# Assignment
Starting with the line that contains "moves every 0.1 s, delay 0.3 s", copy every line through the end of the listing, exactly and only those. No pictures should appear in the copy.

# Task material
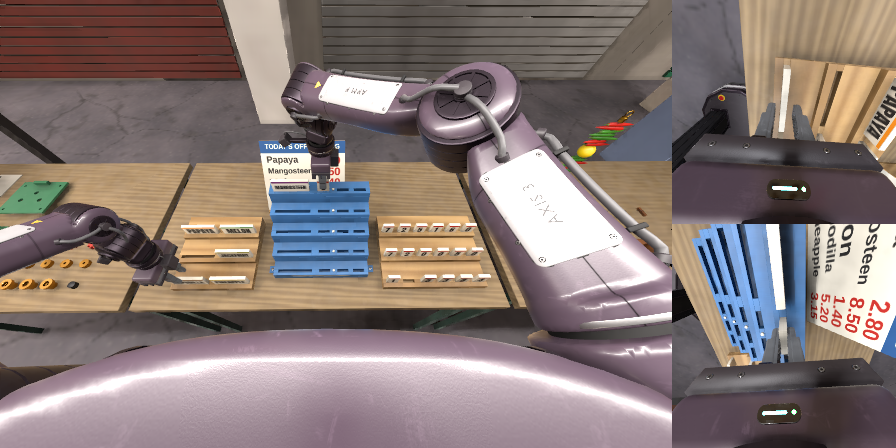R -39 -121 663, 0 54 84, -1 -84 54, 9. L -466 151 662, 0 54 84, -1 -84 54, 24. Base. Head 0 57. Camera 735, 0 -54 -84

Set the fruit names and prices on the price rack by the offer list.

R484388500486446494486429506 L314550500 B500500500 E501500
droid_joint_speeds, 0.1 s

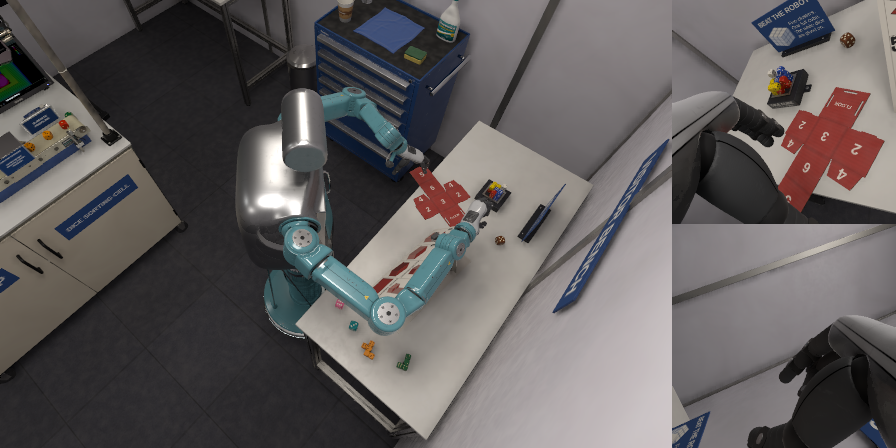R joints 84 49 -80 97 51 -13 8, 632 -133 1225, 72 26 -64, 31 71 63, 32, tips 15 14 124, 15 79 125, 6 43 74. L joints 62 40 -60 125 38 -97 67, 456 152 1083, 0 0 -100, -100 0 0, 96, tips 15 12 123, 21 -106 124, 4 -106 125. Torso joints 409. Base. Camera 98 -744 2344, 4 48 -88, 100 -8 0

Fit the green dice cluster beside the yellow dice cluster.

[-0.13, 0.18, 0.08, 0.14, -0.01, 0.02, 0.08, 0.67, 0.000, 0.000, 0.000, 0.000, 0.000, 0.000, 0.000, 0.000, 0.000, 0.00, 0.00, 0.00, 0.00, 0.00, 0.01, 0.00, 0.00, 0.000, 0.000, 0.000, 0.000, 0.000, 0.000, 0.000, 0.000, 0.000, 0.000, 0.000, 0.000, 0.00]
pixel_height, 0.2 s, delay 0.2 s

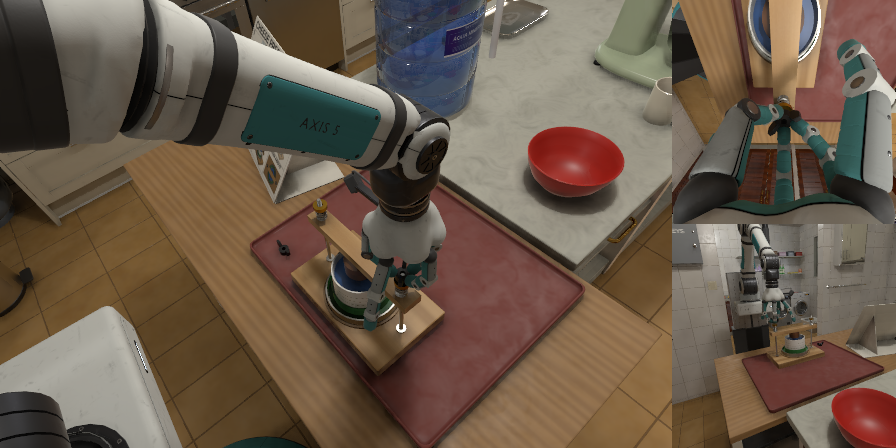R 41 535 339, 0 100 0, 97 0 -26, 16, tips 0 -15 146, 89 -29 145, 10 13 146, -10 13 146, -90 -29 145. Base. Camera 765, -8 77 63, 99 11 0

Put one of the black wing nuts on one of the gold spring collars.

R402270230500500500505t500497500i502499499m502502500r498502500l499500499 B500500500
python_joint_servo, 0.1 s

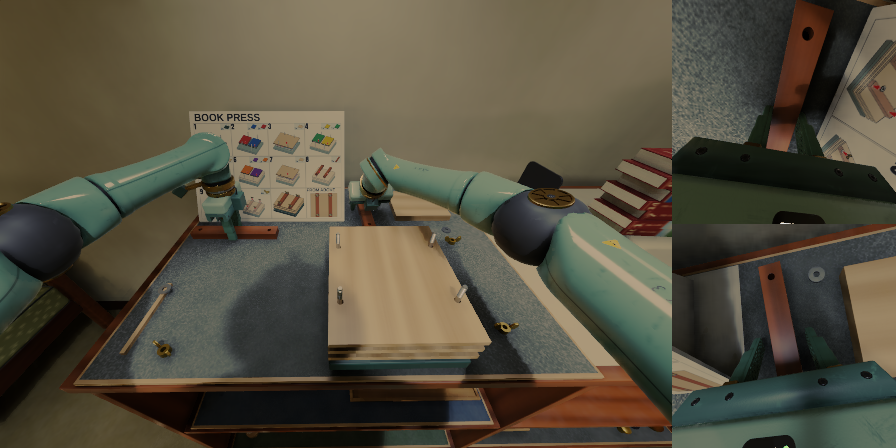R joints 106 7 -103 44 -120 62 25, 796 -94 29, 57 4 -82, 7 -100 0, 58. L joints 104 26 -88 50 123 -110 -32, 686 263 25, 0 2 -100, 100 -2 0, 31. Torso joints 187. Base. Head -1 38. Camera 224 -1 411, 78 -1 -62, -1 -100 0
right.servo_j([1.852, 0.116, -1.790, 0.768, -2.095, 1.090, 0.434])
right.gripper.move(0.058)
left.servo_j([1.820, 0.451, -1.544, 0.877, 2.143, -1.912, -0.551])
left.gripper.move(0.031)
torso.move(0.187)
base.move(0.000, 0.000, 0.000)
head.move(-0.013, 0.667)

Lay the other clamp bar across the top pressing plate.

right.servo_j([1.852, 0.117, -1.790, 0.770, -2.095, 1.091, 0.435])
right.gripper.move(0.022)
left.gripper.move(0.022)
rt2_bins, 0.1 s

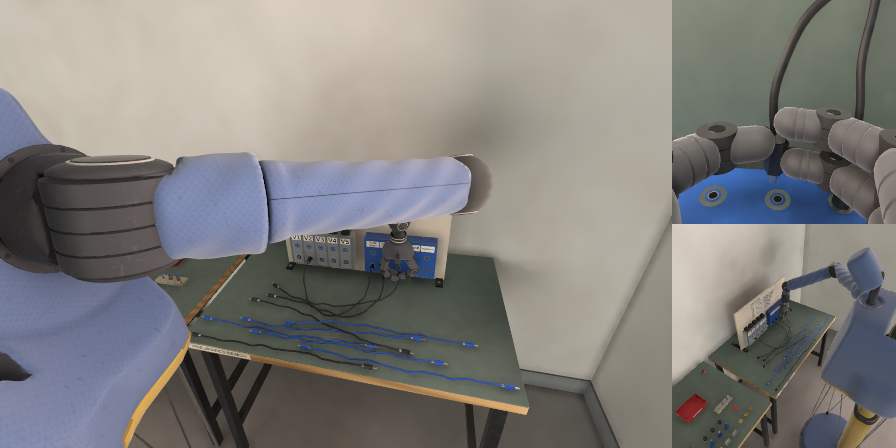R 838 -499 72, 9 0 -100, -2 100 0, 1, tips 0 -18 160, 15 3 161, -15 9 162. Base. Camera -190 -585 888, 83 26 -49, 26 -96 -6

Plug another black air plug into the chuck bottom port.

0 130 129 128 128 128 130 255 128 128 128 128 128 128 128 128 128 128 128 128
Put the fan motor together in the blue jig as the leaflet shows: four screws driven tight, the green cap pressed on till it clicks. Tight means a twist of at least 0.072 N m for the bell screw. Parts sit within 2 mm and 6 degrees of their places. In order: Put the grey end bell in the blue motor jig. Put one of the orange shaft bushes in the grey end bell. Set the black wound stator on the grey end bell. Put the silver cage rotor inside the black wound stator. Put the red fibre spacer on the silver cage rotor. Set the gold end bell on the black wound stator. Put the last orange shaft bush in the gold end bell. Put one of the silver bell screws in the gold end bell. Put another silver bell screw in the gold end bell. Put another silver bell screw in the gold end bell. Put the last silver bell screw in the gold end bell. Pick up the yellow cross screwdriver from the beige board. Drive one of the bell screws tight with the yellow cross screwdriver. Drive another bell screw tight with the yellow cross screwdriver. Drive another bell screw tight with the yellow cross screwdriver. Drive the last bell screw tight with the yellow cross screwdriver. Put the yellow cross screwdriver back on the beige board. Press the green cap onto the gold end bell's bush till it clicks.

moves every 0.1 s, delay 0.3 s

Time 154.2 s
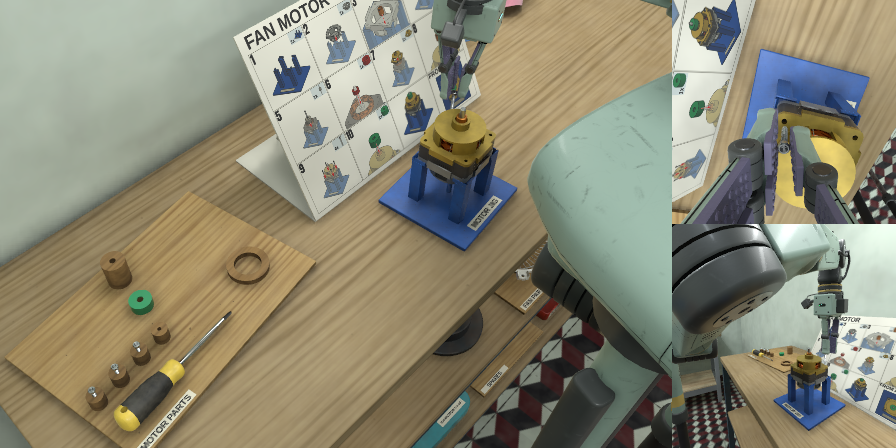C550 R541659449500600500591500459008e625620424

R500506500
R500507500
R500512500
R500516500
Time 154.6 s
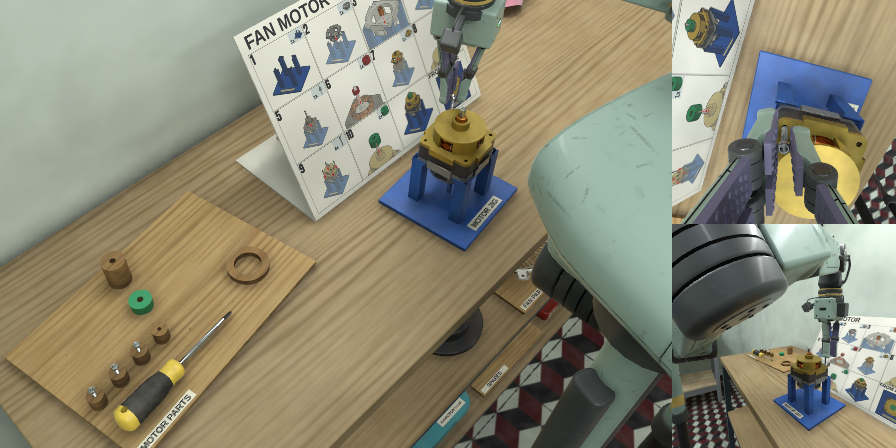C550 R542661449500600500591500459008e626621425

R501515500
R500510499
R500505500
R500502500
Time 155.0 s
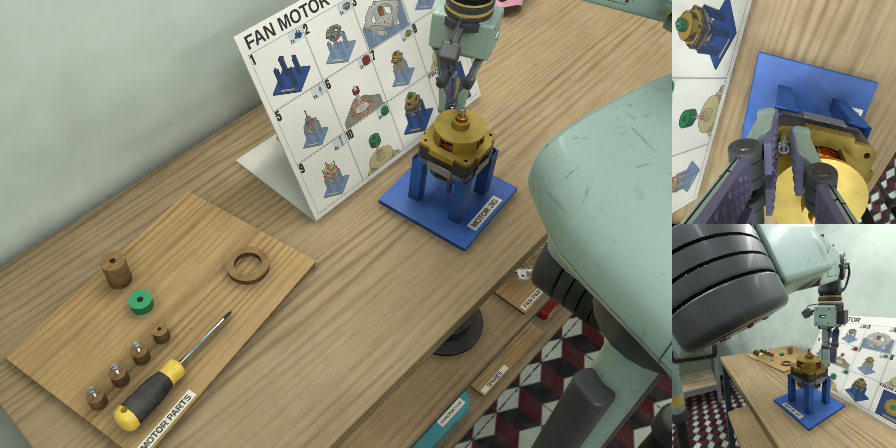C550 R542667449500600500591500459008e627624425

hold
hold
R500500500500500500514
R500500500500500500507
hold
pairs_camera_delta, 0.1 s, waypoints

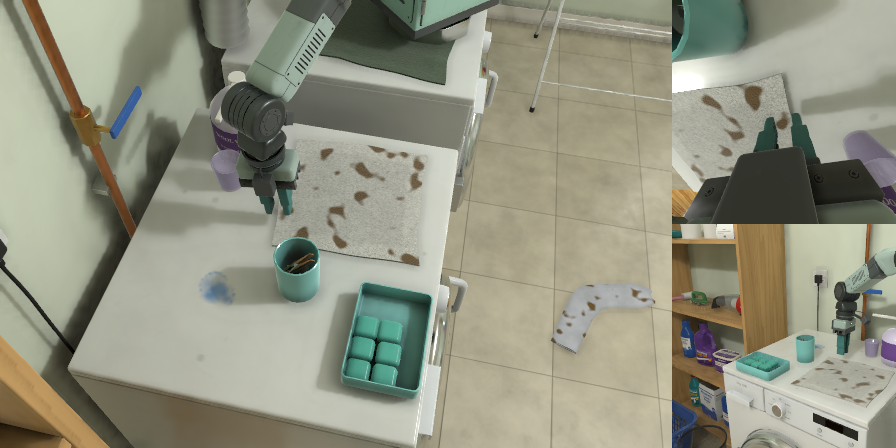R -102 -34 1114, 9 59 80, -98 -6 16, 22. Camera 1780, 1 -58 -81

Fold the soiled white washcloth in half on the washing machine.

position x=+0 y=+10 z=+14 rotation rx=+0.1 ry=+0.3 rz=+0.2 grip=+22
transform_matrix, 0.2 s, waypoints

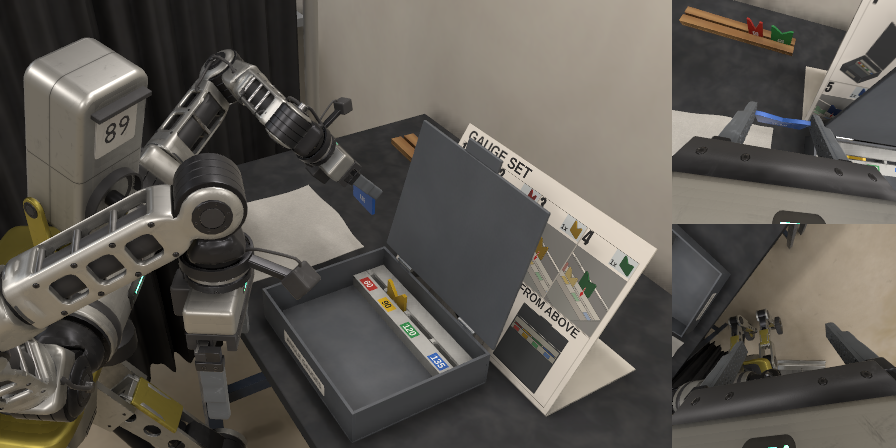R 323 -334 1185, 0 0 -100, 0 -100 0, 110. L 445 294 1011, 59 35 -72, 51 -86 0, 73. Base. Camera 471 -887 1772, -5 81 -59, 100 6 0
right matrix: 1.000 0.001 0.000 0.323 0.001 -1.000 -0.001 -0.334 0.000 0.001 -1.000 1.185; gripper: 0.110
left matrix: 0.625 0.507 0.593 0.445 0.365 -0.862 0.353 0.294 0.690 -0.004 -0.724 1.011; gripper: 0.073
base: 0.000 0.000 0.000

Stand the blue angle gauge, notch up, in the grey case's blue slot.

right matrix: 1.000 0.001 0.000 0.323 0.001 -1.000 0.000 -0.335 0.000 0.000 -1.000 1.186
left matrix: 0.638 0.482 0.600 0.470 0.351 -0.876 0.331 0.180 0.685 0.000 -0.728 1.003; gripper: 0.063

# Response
moves every 0.1 s, delay 0.3 s

Time 154.2 s
C550 R541659449500600500591500459008e625620424

R500506500
R500507500
R500512500
R500516500
Time 154.6 s
C550 R542661449500600500591500459008e626621425

R501515500
R500510499
R500505500
R500502500
Time 155.0 s
C550 R542667449500600500591500459008e627624425

hold
hold
R500500500500500500514
R500500500500500500507
hold
pairs_camera_delta, 0.1 s, waypoints

R -102 -34 1114, 9 59 80, -98 -6 16, 22. Camera 1780, 1 -58 -81

Fold the soiled white washcloth in half on the washing machine.

position x=+0 y=+10 z=+14 rotation rx=+0.1 ry=+0.3 rz=+0.2 grip=+22
transform_matrix, 0.2 s, waypoints

R 323 -334 1185, 0 0 -100, 0 -100 0, 110. L 445 294 1011, 59 35 -72, 51 -86 0, 73. Base. Camera 471 -887 1772, -5 81 -59, 100 6 0
right matrix: 1.000 0.001 0.000 0.323 0.001 -1.000 -0.001 -0.334 0.000 0.001 -1.000 1.185; gripper: 0.110
left matrix: 0.625 0.507 0.593 0.445 0.365 -0.862 0.353 0.294 0.690 -0.004 -0.724 1.011; gripper: 0.073
base: 0.000 0.000 0.000

Stand the blue angle gauge, notch up, in the grey case's blue slot.

right matrix: 1.000 0.001 0.000 0.323 0.001 -1.000 0.000 -0.335 0.000 0.000 -1.000 1.186
left matrix: 0.638 0.482 0.600 0.470 0.351 -0.876 0.331 0.180 0.685 0.000 -0.728 1.003; gripper: 0.063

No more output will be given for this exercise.